1. Triage — the `[:relyra, :saml, :response, :validate]` telemetry event
(see the catalog) fires `:stop` with `:outcome` `:error` and the atom
in `:error_code`. The atom names exactly which field mismatched —
`:destination_mismatch` is the `Destination` attribute on the
response, `:recipient_mismatch` is the `SubjectConfirmationData
Recipient`, and `:in_response_to_mismatch` is the response's
`InResponseTo` attribute against the request store.
2. Diagnose — open `/relyra/admin/connections/:connection_id/edit` and
verify `acs_url`, `sp_entity_id`, `idp_entity_id`, and `idp_sso_url`
match what the IdP's published metadata advertises. The IdP-side
error message will reveal the mismatched value. Cross-reference
[`../troubleshooting.md#destination_mismatch`](../troubleshooting.md#destination_mismatch)
for the exact field semantics.
3. Recover — update the affected connection field via the admin UI; the
audit row `domain = :connection`, `action = :updated` records the
change. If your deployment uses metadata-driven configuration, fix
the canonical value at the source (your metadata generator or IdP
admin console) and run `mix relyra.refresh_due` to pick it up.
## Scenario 6: Attribute mapping breakage
Symptom: [`:invalid_audience`](../troubleshooting.md#invalid_audience)
or mapping-stage errors surfacing at the host-app boundary (the user
mapper rejects the principal, or the host session adapter rejects the
attribute set).
1. Triage — the `[:relyra, :saml, :user, :map]` telemetry event (see
the catalog) fires `:stop` with `:outcome` `:error`. Query the
audit ledger for `domain = :mapping` rows with `action` in
`[:created, :updated]` to see recent mapping changes on the
connection — a recent mapping edit is the most common cause.
2. Diagnose — open `/relyra/admin/connections/:connection_id` and
review the mapping section plus the audit timeline. Cross-reference
[`../troubleshooting.md#invalid_audience`](../troubleshooting.md#invalid_audience)
for the audience-mismatch case. If the issue is in the host's
`UserMapper` callback rather than in the connection's mapping
configuration, the fix is in host application code — see
[`../identity_mapping_and_provisioning.md`](../identity_mapping_and_provisioning.md)

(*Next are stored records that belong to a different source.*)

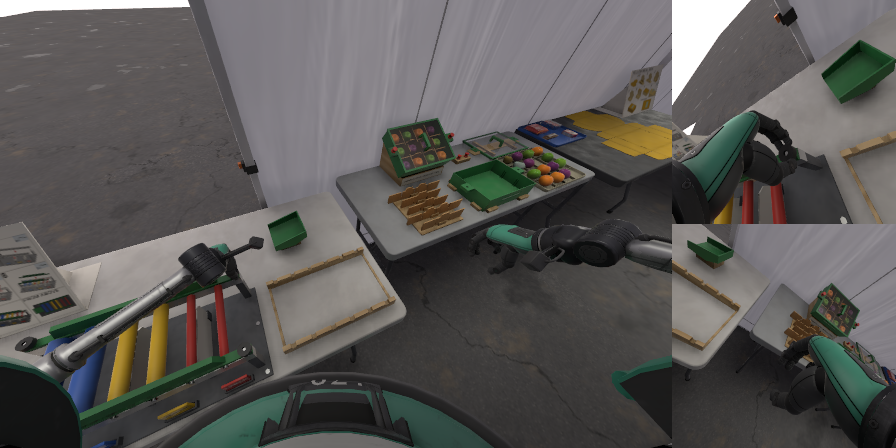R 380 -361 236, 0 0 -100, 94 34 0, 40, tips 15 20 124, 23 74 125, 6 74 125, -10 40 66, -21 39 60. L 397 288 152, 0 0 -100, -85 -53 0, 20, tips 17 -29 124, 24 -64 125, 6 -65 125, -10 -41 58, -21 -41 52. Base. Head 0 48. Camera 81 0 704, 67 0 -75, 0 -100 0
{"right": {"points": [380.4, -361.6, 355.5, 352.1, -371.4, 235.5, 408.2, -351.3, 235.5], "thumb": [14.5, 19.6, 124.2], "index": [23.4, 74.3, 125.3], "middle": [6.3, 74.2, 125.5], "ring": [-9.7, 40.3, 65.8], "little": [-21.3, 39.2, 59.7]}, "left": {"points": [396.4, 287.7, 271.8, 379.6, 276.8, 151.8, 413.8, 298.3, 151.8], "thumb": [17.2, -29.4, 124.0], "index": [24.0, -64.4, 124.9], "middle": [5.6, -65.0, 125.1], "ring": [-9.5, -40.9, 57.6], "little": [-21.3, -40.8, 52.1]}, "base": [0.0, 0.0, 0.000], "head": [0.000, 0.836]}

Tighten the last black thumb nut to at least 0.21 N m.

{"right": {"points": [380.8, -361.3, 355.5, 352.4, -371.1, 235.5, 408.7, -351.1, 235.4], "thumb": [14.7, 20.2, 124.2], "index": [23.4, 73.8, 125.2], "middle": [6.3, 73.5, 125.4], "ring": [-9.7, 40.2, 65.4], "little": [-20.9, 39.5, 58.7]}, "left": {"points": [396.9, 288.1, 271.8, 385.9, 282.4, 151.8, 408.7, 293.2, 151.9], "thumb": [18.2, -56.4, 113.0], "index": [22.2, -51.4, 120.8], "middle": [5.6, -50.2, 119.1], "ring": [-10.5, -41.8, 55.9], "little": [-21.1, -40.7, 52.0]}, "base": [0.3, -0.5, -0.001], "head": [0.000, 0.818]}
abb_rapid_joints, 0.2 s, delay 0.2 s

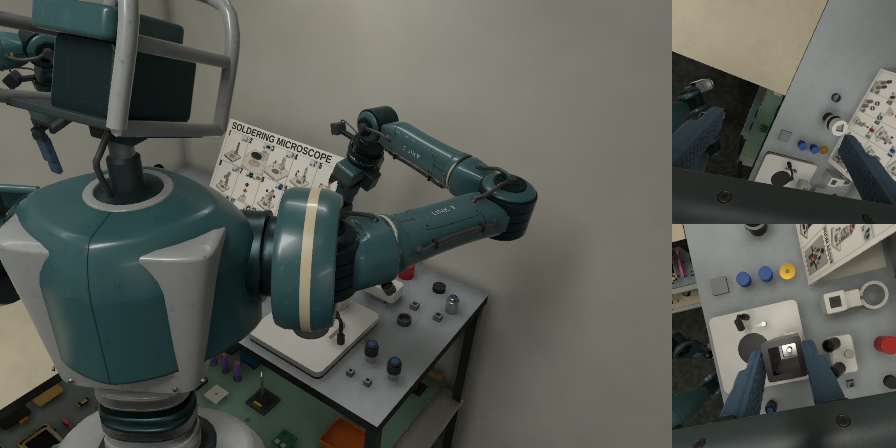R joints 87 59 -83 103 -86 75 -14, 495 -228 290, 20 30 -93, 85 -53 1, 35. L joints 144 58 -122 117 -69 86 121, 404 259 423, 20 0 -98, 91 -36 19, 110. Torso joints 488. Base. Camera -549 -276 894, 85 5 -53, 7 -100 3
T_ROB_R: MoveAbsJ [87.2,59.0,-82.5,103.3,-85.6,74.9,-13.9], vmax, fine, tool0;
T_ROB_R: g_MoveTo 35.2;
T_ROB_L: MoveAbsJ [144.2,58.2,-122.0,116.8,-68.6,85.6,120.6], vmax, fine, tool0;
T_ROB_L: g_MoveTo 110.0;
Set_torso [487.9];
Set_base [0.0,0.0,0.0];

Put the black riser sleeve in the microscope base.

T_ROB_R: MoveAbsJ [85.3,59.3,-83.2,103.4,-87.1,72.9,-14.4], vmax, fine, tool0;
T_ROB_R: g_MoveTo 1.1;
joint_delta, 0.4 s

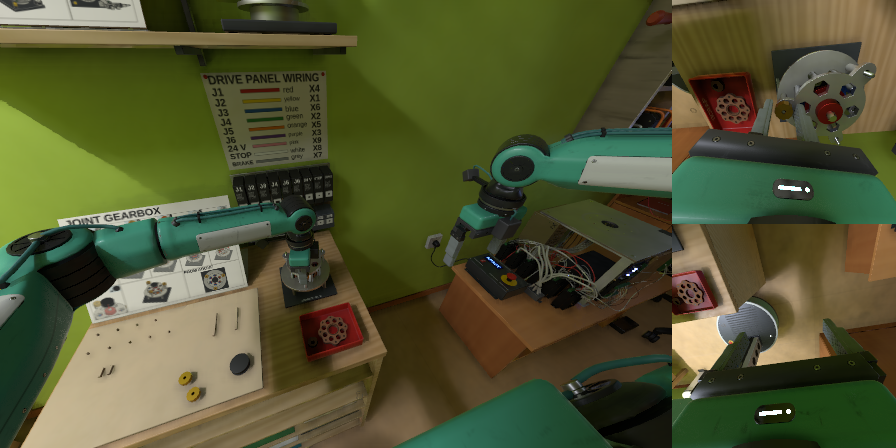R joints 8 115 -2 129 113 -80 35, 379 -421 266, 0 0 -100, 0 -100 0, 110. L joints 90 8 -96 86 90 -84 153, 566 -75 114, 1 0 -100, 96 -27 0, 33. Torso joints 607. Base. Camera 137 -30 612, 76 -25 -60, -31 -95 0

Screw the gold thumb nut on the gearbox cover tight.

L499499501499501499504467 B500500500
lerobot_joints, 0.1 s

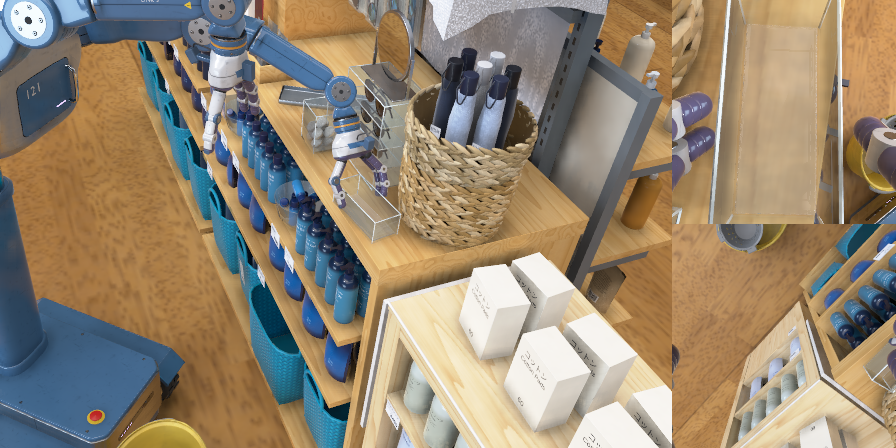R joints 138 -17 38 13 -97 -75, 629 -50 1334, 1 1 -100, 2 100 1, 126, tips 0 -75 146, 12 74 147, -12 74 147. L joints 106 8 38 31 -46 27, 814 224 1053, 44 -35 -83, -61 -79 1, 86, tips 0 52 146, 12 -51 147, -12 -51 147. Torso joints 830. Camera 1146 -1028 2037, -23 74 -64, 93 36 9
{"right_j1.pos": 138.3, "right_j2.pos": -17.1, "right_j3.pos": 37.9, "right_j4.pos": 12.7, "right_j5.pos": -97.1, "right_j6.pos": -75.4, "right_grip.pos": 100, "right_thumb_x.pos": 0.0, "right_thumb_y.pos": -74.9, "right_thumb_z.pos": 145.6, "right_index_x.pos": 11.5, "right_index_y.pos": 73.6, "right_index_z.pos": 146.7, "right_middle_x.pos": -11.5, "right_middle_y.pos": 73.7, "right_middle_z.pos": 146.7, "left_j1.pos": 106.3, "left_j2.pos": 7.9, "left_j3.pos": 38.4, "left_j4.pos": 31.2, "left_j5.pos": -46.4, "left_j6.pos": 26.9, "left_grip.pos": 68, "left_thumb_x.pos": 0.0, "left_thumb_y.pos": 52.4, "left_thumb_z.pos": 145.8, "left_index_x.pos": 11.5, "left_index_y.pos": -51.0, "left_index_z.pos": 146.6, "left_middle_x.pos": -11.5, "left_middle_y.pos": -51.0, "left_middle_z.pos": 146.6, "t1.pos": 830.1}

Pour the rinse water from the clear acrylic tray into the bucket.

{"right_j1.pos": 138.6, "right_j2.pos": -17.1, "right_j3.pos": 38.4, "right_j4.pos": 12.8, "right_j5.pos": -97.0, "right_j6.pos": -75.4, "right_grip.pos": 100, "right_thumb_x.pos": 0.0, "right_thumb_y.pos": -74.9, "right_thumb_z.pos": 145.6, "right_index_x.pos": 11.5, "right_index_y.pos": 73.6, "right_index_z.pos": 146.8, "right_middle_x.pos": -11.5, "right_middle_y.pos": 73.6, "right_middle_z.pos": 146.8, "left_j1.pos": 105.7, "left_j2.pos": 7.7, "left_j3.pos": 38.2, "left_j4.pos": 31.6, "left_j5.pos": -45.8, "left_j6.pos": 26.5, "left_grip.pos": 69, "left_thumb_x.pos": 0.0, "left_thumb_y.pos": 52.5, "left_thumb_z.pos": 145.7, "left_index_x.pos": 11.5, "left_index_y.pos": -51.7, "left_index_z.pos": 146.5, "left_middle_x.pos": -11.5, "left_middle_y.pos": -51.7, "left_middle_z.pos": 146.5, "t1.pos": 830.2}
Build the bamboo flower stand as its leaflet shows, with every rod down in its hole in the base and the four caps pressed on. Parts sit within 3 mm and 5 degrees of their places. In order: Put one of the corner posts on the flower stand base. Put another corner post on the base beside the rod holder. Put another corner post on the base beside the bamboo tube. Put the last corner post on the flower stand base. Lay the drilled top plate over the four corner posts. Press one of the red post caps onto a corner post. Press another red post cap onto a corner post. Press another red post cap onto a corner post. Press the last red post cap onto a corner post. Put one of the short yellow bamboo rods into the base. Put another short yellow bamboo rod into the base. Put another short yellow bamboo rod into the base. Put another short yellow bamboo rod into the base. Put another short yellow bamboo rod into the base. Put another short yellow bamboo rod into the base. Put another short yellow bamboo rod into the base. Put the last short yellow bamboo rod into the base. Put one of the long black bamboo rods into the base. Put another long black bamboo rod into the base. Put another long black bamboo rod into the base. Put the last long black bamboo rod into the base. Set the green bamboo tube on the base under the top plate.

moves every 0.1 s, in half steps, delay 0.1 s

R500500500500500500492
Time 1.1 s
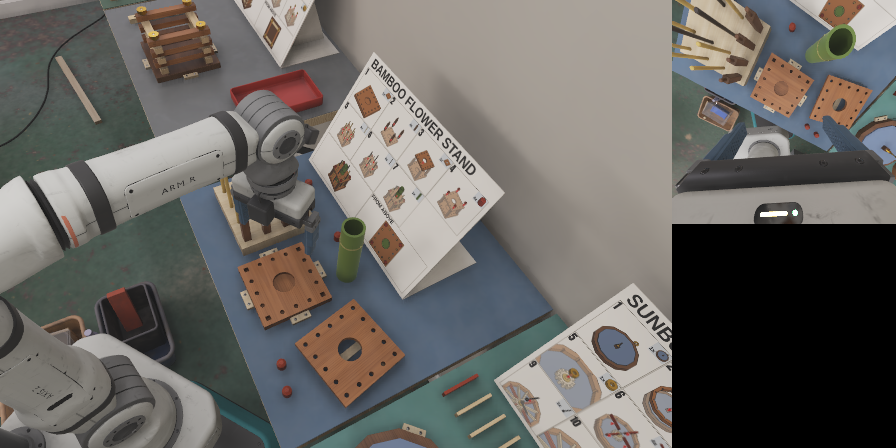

for the UserMapper contract.
3. Recover — update the mapping via the admin UI (audit row
`domain = :mapping`, `action = :updated`); confirm the next login
for a representative user succeeds. If the host application owns
the failing logic in its `UserMapper`, ship the fix there and
redeploy — Relyra emits the attribute set unchanged, so it never
needs a library change for mapping-policy edits.
## When in doubt
Every login resolves to a verified trust path or a typed rejection — and
when in doubt, the diagnostic bundle is the trace. Run
`mix relyra.diagnostic` to capture a redacted, attributable snapshot of
the connection state, recent audit rows, and the failing response
payload. Route the bundle to your IdP support contact when the symptom is
a signing-cert regression, to your security review queue when an active
attack is suspected, or attach it to a Relyra issue when you suspect a
library bug. The bundle is designed to be safe to share — Phase 23's
redactor strips secret material before the archive is written.